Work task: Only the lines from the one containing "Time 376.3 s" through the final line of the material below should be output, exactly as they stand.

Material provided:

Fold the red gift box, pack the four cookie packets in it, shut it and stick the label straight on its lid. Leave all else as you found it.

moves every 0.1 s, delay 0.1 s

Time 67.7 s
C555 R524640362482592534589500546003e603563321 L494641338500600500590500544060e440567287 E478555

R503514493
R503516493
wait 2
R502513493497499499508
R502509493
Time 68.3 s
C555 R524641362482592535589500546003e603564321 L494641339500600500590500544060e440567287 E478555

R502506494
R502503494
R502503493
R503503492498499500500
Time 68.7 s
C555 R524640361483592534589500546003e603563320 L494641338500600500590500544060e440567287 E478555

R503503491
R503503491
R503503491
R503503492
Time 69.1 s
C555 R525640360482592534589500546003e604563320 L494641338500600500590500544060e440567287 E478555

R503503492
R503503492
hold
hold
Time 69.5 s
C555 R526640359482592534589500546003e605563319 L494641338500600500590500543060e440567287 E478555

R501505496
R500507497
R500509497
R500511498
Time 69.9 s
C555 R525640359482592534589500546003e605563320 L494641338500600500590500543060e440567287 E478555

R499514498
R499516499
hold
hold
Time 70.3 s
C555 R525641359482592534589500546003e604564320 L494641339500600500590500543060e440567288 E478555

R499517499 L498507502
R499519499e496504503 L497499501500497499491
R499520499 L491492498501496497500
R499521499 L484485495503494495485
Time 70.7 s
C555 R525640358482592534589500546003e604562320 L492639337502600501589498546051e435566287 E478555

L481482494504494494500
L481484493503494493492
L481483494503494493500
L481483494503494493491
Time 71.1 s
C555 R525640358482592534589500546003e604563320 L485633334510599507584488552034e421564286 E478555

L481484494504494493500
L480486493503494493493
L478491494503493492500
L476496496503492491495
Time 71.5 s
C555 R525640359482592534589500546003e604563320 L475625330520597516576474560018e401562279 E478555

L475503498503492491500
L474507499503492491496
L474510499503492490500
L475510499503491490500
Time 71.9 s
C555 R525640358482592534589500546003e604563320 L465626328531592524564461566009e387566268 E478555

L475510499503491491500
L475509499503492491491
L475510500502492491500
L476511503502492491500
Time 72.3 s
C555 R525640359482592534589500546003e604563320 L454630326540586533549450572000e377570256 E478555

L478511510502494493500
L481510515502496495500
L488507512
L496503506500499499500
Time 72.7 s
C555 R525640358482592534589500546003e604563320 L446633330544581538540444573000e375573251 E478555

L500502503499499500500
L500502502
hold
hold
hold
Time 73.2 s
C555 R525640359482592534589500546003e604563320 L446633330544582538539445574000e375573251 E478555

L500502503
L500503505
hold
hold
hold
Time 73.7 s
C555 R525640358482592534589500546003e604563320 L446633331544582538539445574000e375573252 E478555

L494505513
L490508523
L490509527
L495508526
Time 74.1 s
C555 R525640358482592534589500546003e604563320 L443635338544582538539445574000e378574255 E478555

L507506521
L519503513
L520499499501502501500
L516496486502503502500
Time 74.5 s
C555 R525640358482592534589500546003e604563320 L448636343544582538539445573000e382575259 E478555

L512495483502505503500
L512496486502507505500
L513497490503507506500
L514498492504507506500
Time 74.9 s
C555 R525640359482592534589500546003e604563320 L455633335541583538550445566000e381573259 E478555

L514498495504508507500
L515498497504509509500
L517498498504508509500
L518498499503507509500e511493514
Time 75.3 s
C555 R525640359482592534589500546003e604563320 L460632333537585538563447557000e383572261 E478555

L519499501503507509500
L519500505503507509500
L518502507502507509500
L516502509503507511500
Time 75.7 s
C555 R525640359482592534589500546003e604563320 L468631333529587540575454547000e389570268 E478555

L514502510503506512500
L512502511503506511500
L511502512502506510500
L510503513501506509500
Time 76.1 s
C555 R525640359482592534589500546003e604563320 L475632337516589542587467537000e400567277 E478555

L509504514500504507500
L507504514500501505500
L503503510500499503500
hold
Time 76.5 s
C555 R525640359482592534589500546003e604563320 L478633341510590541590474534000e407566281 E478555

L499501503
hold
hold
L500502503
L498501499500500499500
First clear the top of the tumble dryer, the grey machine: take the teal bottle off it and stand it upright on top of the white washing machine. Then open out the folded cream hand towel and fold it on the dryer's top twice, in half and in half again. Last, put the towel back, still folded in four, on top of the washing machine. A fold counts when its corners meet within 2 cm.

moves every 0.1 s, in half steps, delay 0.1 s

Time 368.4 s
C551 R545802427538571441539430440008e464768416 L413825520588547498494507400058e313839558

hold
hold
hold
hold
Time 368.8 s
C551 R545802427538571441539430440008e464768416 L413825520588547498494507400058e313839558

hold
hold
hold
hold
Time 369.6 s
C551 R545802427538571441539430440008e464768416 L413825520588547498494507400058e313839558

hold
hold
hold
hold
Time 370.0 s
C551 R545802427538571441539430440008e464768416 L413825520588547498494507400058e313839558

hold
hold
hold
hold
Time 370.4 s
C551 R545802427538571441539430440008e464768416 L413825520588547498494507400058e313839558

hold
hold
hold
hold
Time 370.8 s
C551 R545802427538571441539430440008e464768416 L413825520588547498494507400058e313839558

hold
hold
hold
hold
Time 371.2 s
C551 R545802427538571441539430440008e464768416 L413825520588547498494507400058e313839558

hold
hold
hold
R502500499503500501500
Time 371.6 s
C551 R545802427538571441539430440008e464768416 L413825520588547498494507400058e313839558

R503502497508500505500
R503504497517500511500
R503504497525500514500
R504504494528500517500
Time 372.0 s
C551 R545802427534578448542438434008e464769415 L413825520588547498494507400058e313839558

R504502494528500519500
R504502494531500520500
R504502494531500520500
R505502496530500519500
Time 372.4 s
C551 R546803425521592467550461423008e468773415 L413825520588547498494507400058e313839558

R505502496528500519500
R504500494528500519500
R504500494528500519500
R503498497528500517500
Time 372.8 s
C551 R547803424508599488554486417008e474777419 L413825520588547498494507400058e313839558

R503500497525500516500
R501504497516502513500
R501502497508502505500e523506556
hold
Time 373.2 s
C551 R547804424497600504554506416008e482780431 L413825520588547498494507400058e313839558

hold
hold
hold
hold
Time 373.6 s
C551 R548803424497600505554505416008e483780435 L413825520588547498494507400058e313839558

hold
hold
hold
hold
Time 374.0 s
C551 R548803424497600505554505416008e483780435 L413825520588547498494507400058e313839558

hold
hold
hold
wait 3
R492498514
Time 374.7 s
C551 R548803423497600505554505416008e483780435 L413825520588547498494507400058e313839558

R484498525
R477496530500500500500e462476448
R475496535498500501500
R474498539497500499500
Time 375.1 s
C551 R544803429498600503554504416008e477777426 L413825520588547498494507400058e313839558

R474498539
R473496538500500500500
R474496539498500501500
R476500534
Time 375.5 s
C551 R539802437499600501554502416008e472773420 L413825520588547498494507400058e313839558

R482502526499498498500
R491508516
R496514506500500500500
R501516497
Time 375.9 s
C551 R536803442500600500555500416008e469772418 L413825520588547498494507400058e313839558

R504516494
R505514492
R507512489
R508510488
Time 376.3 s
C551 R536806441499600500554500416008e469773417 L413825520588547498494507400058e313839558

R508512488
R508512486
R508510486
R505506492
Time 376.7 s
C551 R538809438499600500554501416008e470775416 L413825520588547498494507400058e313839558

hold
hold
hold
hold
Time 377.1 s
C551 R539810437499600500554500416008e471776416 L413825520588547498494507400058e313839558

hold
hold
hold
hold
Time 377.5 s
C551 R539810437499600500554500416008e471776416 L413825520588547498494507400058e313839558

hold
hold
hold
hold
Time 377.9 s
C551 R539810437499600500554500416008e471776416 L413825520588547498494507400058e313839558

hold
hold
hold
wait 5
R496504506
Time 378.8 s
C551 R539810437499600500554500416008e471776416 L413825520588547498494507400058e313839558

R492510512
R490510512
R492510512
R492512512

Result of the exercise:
Time 376.3 s
C551 R536806441499600500554500416008e469773417 L413825520588547498494507400058e313839558

R508512488
R508512486
R508510486
R505506492
Time 376.7 s
C551 R538809438499600500554501416008e470775416 L413825520588547498494507400058e313839558

hold
hold
hold
hold
Time 377.1 s
C551 R539810437499600500554500416008e471776416 L413825520588547498494507400058e313839558

hold
hold
hold
hold
Time 377.5 s
C551 R539810437499600500554500416008e471776416 L413825520588547498494507400058e313839558

hold
hold
hold
hold
Time 377.9 s
C551 R539810437499600500554500416008e471776416 L413825520588547498494507400058e313839558

hold
hold
hold
wait 5
R496504506
Time 378.8 s
C551 R539810437499600500554500416008e471776416 L413825520588547498494507400058e313839558

R492510512
R490510512
R492510512
R492512512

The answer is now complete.